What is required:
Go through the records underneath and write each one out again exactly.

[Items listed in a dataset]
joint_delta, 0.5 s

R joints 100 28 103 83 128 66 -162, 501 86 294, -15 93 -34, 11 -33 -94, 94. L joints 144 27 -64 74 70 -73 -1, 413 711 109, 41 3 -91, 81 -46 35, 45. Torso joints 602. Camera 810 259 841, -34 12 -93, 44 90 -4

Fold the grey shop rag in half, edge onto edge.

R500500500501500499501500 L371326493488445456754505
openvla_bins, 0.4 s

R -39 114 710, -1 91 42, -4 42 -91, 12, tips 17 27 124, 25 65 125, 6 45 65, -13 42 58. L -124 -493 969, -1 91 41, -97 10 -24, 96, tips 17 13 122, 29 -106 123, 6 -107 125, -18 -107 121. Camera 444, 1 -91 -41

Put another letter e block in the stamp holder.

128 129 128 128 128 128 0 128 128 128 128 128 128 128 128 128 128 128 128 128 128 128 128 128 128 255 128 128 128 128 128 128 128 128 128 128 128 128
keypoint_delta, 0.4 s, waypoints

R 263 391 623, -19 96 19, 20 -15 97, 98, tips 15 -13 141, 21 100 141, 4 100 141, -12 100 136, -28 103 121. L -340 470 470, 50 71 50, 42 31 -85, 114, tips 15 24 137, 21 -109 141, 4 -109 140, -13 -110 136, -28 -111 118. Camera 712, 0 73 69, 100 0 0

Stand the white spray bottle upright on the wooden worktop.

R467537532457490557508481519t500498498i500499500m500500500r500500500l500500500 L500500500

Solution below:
joint_delta, 0.5 s

R joints 100 28 103 83 128 66 -162, 501 86 294, -15 93 -34, 11 -33 -94, 94. L joints 144 27 -64 74 70 -73 -1, 413 711 109, 41 3 -91, 81 -46 35, 45. Torso joints 602. Camera 810 259 841, -34 12 -93, 44 90 -4

Fold the grey shop rag in half, edge onto edge.

R500500500501500499501500 L371326493488445456754505
openvla_bins, 0.4 s

R -39 114 710, -1 91 42, -4 42 -91, 12, tips 17 27 124, 25 65 125, 6 45 65, -13 42 58. L -124 -493 969, -1 91 41, -97 10 -24, 96, tips 17 13 122, 29 -106 123, 6 -107 125, -18 -107 121. Camera 444, 1 -91 -41

Put another letter e block in the stamp holder.

128 129 128 128 128 128 0 128 128 128 128 128 128 128 128 128 128 128 128 128 128 128 128 128 128 255 128 128 128 128 128 128 128 128 128 128 128 128
keypoint_delta, 0.4 s, waypoints

R 263 391 623, -19 96 19, 20 -15 97, 98, tips 15 -13 141, 21 100 141, 4 100 141, -12 100 136, -28 103 121. L -340 470 470, 50 71 50, 42 31 -85, 114, tips 15 24 137, 21 -109 141, 4 -109 140, -13 -110 136, -28 -111 118. Camera 712, 0 73 69, 100 0 0

Stand the white spray bottle upright on the wooden worktop.

R467537532457490557508481519t500498498i500499500m500500500r500500500l500500500 L500500500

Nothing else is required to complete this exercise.